更让她心头猛跳的是,怀里一直没什么反应的孩子,
小身子似乎微微动了一下,那只一直攥著的小手,手指几不可察地蜷缩又鬆开了一点。
就这么一个小小的、近乎本能的动作,却让唐芸芸的眼泪瞬间涌了上来,模糊了视线。
多少天了?除了餵奶时孩子还会本能地吮吸,
其他时间,他都像是一个没有生命的布娃娃,一动不动,连哭的力气都没有。
这个微小的动作,像是一颗火星,骤然点亮了她几乎沉到谷底的心。
这里……真的不一样。也许,真的能有奇蹟。
这个念头像野草一样在她心里疯长。
她用力眨掉眼泪,抱紧孩子,紧紧跟在思甜身后,沿著整洁的石板小路往里走。
路两边是修剪得宜的花木,即便是深秋,也开得绚烂夺目,景色美得不似人间。
但唐芸芸此刻全然无心欣赏,她的目光越过那些奇花异草,
焦急地搜寻著可能出现的“大师”的身影。
她脑子里只剩下一个念头:怎么求他,用什么才能打动他,救救自己的孩子。
思甜带著唐芸芸,沿著石板小径穿过前院,来到中院。
凉亭里,张韧正坐在石桌旁,慢条斯理地摆弄著茶具,水汽裊裊升起。
“哥哥,这位大姐姐找你。

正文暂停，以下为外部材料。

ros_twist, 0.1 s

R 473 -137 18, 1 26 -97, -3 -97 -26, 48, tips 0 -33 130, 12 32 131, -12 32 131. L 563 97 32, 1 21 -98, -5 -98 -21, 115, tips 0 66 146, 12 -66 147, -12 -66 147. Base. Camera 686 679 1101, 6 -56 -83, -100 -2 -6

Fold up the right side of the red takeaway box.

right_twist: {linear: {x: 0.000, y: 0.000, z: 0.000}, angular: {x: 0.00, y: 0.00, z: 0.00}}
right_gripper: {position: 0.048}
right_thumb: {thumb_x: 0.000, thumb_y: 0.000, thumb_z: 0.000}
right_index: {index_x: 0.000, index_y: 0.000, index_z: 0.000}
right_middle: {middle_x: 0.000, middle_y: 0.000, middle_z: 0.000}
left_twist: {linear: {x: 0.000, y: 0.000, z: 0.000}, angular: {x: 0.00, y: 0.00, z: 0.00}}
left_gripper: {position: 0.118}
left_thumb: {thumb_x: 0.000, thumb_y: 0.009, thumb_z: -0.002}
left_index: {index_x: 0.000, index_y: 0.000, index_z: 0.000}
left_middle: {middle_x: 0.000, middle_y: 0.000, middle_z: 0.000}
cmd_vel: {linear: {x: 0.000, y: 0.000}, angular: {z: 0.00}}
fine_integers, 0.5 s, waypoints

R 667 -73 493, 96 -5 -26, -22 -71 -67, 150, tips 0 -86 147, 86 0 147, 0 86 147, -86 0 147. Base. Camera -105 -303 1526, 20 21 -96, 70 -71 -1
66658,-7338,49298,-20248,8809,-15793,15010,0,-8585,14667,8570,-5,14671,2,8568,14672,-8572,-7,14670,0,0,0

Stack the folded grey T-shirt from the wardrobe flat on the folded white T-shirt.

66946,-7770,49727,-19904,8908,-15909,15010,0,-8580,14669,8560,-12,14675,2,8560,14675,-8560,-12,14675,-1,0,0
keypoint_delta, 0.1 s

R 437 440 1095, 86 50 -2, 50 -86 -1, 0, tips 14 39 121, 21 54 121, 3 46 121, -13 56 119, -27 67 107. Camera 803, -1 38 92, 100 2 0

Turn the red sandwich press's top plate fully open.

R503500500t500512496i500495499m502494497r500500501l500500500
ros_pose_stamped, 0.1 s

”思甜跑到凉亭边,指了指身后的唐芸芸。
张韧抬起头,目光掠过思甜,落在她身后那个抱著孩子、神色憔悴却难掩丽质的年轻女人身上。
他笑了笑,对思甜说:“好,辛苦思甜带路了。”
他本打算再让唐芸芸在门外等上一等,既是磨一磨她的心性,也是一种无形的告诫。
既然思甜恰巧將她带了进来,那便是这母子二人与思甜、与此地的一段缘法。
思甜这份无心的善意,也算是种下了一个小小的善因。
唐芸芸此刻哪还有心思去琢磨张韧为何如此年轻,
既然那位“司主大人”指引她来此,她便深信不疑。
她抱著孩子,往前疾走两步,膝盖一弯就要往下跪,声音里带著不顾一切的恳求:“先生,求您!救救我的孩子!”
张韧没等她跪实,握著茶杯的手隨意地抬了抬,
一股柔和却不容抗拒的力量凭空出现,稳稳托住了唐芸芸下坠的身体。
唐芸芸只觉得身体一轻,还没反应过来,人已经站了起来。
她惊愕地看向张韧,对方只是平静地放下茶杯。
张韧起身,走到她面前。
离得近了,唐芸芸那张即便饱经磨难、憔悴不堪,依旧美得惊心动魄的脸更清晰地映入眼中。
张韧的目光在她脸上停留了一瞬,隨即移开,心中暗嘆一声,声音里带著几分瞭然与惋惜:“红顏薄命,命途多舛。”